"Your Hashed IP Address: Ubuntu": Perspectives on Transparency Tools for Online Advertising

Tobias Urban, Martin Degeling, Thorsten Holz, Norbert Pohlmann

Annual Computer Security Applications Conference (ACSAC), Puerto Rico, USA, December 2019


Ad personalization has been criticized in the past for invading privacy, lack of transparency, and improper controls offered to users. Recently, companies started to provide web portals and other means for users to access data collected about them. In this paper, we study these new transparency tools from multiple perspectives using a mixed-methods approach.

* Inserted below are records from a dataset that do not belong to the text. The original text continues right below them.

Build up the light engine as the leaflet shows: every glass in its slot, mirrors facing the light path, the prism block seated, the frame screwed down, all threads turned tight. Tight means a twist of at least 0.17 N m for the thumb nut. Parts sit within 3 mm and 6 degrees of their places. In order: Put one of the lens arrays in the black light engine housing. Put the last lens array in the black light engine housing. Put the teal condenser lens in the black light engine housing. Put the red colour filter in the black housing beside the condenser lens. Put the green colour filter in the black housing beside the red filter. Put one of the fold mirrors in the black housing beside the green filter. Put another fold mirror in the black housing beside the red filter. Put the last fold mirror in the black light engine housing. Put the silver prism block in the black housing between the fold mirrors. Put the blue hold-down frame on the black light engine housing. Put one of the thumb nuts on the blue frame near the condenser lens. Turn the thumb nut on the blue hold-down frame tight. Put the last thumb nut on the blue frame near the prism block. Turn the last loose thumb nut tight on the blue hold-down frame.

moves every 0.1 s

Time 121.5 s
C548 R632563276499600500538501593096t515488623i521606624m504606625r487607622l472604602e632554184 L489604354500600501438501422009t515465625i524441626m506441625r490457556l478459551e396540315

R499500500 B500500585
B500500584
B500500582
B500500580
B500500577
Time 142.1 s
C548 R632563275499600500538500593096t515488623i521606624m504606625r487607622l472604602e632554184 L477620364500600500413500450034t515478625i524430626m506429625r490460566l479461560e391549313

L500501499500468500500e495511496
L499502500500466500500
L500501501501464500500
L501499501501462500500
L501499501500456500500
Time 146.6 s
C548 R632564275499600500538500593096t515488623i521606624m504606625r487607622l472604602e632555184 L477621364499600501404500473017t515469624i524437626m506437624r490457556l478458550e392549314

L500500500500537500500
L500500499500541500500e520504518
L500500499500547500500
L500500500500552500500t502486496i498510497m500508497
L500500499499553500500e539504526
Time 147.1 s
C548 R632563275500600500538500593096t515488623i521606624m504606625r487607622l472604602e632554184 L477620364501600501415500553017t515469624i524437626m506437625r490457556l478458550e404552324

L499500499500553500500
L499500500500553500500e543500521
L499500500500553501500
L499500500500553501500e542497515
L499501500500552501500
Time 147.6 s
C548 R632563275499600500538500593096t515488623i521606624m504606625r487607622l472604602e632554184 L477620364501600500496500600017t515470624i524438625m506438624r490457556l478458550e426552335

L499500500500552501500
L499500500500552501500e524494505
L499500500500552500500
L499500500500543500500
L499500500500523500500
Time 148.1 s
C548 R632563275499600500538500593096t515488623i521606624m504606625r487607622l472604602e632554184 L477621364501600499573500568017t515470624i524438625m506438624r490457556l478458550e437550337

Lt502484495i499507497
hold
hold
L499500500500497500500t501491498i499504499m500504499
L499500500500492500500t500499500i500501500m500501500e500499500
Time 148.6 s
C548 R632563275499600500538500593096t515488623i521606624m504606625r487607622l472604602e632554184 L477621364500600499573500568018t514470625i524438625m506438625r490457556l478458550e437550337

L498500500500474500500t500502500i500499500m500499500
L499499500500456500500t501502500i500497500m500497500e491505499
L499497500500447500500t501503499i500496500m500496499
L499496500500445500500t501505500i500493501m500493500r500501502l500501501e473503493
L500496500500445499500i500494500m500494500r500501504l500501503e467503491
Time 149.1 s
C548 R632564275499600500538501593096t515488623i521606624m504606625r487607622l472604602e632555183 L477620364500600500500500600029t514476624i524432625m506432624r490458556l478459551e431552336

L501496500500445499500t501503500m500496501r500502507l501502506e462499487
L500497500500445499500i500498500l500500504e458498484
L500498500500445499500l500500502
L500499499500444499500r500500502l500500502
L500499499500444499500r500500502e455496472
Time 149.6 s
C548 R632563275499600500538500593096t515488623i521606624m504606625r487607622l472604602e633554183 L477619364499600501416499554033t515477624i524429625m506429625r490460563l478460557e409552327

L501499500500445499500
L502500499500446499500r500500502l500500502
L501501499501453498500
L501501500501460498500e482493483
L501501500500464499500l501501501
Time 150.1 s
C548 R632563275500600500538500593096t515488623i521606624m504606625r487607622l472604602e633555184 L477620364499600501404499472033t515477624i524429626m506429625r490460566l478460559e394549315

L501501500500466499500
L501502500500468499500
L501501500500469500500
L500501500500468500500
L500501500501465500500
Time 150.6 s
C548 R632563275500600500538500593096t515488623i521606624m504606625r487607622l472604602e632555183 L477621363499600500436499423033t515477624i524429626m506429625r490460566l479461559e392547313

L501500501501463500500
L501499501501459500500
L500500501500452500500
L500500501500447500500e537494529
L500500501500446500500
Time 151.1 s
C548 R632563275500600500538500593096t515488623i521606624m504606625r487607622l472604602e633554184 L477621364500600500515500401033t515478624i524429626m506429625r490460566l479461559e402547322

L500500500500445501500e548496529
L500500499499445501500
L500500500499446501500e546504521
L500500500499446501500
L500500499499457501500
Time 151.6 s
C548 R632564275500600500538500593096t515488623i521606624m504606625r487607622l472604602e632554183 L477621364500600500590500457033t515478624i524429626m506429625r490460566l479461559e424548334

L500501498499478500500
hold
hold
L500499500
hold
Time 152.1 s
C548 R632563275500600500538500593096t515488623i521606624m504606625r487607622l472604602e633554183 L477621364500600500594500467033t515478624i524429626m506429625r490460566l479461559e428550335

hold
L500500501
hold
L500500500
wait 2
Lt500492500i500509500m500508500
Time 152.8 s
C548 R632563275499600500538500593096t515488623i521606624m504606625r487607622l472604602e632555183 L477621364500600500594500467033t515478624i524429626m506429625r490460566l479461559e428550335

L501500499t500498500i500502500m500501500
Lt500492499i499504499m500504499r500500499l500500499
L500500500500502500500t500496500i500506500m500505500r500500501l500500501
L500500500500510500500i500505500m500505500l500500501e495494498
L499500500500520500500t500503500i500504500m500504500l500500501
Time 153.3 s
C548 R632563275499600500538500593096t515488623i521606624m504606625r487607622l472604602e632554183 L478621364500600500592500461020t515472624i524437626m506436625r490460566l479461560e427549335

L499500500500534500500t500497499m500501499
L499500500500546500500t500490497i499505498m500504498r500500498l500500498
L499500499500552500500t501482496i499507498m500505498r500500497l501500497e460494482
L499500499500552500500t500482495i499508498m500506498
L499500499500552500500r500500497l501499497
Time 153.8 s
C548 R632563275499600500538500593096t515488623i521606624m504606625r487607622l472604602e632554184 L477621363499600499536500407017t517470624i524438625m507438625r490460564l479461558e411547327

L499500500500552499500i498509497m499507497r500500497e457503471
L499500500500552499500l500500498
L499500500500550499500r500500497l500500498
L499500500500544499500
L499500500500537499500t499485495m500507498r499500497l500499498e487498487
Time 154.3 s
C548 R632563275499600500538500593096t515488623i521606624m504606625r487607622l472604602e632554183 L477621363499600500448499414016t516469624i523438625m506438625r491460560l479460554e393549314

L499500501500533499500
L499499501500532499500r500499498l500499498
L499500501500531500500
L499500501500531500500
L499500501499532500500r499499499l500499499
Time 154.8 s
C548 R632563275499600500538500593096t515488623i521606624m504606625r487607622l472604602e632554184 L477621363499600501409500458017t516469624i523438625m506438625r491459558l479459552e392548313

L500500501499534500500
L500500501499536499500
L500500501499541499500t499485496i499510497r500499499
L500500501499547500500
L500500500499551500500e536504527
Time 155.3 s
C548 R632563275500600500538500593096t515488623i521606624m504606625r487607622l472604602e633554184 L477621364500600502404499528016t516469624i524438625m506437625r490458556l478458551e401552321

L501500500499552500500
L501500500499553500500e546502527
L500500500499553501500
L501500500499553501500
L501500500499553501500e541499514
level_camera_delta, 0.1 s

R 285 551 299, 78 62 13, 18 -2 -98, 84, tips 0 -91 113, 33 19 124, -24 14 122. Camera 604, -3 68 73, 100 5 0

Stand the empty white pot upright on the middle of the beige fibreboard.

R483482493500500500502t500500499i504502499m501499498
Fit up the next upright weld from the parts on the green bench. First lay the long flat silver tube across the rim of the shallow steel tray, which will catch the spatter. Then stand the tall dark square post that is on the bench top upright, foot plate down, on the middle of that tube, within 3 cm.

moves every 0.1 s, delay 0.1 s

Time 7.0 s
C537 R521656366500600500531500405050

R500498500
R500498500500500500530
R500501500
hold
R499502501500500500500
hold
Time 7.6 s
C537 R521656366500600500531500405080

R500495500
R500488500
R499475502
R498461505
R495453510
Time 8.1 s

Still practices of data sharing barely changed until recently when new legislation required all companies to grant individual access to personal data stored about them. Using a mixed-methods approach we study the benefits of the new rights for users. First, we analyze transparency tools provided by 22 companies and check whether they follow previous recommendations for usability and user expectations. Based on these insights, we conduct a survey with 490 participants to evaluate three common approaches to disclose data. To complement this user-centric view, we shed light on the design decisions and complexities of transparency in online advertising using an online survey (n = 24) and in-person interviews (n = 8) with experts from the industry. We find that newly created transparency tools present a variety of information to users, from detailed technical logs to high-level interest segment information. Our results indicate that users do not (yet) know what to learn from the data and mistrust the accuracy of the information shown to them. At the same time, new transparency requirements pose several challenges to an industry that excessively shares data that even they sometimes cannot relate to an individual.